4. Kaleidoscope

AI is here to stay: the main goal should be to develop AI with positive outcomes for people and the planet

min
Coloma Ballester

Coloma Ballester, coordinator of the Intelligent Multimodal Vision Analysis (IMVA) group, Department of Information and Communication Technologies (DTIC), UPF

Everyone agrees: artificial intelligence (AI) is here to stay. The main goal should be to develop AI with positive outcomes for people and the planet. This means both expanding human knowledge (which includes enhancing our intellectual comprehension of reality by leveraging both appropriate theoretical models to emulate natural intelligence and considerable amounts of real data) and improving human and planetary wellbeing.

AI for sustainable entertainment and media content is the rationale of EMERALD, a 30-month European Horizon project that Josep Blat and I coordinate from UPF. EMERALD’s seven-partner interdisciplinary consortium is made up of leading companies and institutions, including the British Broadcasting Corporation (BBC) and Disguise Systems Limited from the United Kingdom,  FilmLight  GmbH from Germany, MOG Technologies from Portugal, Trinity College Dublin from Ireland, and Brainstorm Multimedia and UPF (including the Interactive Technologies Group (GTI) and Intelligent Multimodal Vision Analysis (IMVA) research group, from the Department of Information and Communication Technologies) from Spain. EMERALD aims to develop and demonstrate exemplary tools for the digital entertainment and media industries using AI, machine learning and deep learning (ML/DL), and Big Data technologies to automate and speed up processing, increase production efficiency, reduce energy use, and enhance content quality. 
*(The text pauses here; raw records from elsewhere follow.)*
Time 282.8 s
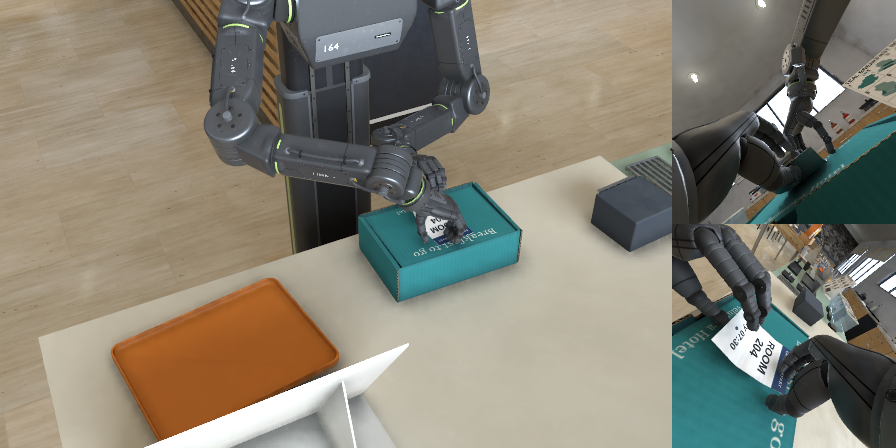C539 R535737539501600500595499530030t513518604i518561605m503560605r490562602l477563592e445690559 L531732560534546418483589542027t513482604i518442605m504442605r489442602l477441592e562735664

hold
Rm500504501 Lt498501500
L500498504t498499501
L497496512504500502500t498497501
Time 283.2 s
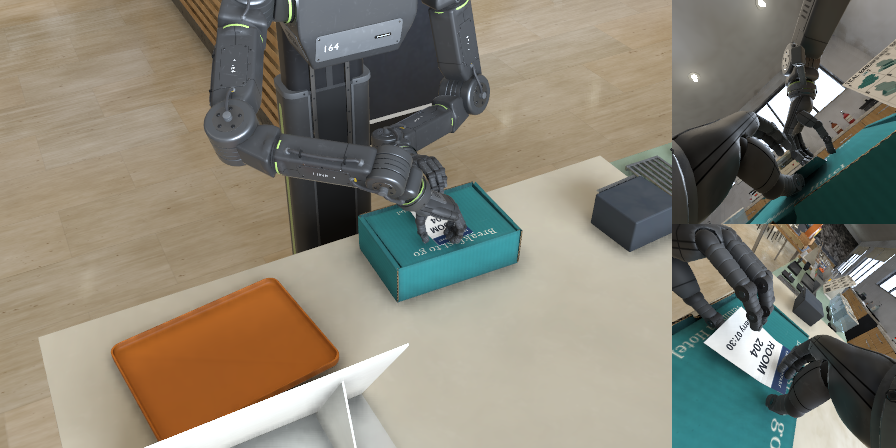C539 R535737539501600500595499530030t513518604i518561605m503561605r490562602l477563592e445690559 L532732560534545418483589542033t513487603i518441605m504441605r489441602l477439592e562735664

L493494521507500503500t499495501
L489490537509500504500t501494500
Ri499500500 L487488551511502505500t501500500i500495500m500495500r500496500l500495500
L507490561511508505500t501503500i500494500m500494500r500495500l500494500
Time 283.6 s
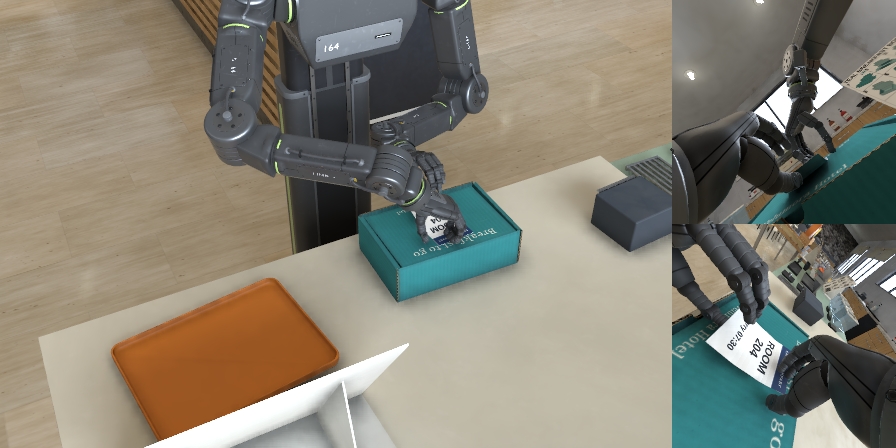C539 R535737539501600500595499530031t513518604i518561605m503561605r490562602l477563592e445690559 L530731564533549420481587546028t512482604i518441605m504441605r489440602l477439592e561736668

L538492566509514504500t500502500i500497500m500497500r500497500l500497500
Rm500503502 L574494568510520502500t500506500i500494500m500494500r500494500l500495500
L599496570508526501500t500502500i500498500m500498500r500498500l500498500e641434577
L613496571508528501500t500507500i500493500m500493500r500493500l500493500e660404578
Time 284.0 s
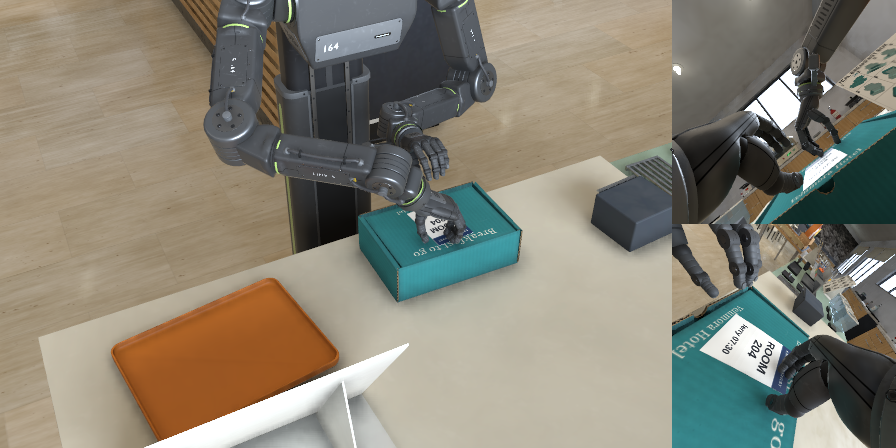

Indeed, digital media industries are a significant component of the global economy, with video-related content for both entertainment and work accounting for more than 80% of Internet traffic. The growing demand for content has prompted the industries underpinning film, broadcasting, streaming media, games and live entertainment to innovate in technologies to streamline production and reduce costs in order to stay competitive. AI and, in particular, DL can achieve a very high level of accuracy in several digital media production and postproduction tasks, but their deployment in this context poses several challenges. On the one hand, media production workflows require 99-100% accuracy. On the other, they involve massive volumes of data (on the order of many tens of petabytes for large companies) and computation (tens of thousands of processing units or CPUs/GPUs), either in-house or in the Cloud. Accordingly, sustainability and energy use are of current global concern. The next generation of hybrid physical and virtual media experiences enabled by virtual production (VP) – with content creators working remotely and the creation of distributed experiences that replicate live events for multiple audiences at a distance – can help shrink carbon footprints by reducing energy consumption for transport. However, this should not come at the expense of increasing the burden on computing resources. 

To resolve these issues, we are: (a) designing new ML/DL and process-automation tools based on more efficient data use to increase the speed and quality of digital content creation, enable user-guided control, and reduce the energy/resource demands of large-scale media data-processing; (b) developing energy consumption metrics for quantifying the energy consumption and impact of these algorithms and hardware pipelines at the granular level; and (c) fostering acceptance and demand for AI and sustainable entertainment and media production, specifically by exploring how these techniques could make the media industry more sustainable.

In particular, in the IMVA group, we are developing AI DL-based tools for sports video analysis, video matting, and real-time pose estimation in broadcasting, streaming media, and live entertainment scenarios. For instance, video matting, which involves separating foreground objects from their background so the foreground can be composited with a new background, is a core process in virtual production and media postproduction. We will develop matting tools using DL to produce high-quality results for the automated real-time integration of remote presenters or performers into virtual scenes and sets for broadcast/streaming media, even under non-optimal capture conditions and settings, which will be incorporated in the tools of companies such as Brainstorm. Also, an accurate real-time body- and head-pose estimation of a presenter’s orientation in virtual studio broadcasting will enable the automatic correction of camera and scene parameters, selection of the most suitable camera in multi-camera scenarios, and re-orientation of the shot in single-camera settings. At the same time, the GTI group will create an open-source web-based end-to-end tool to generate and edit character animations from a single video/webcam and render them. GTI is also creating tools to generate specifically targeted datasets to train specific neural networks for individual animator goals.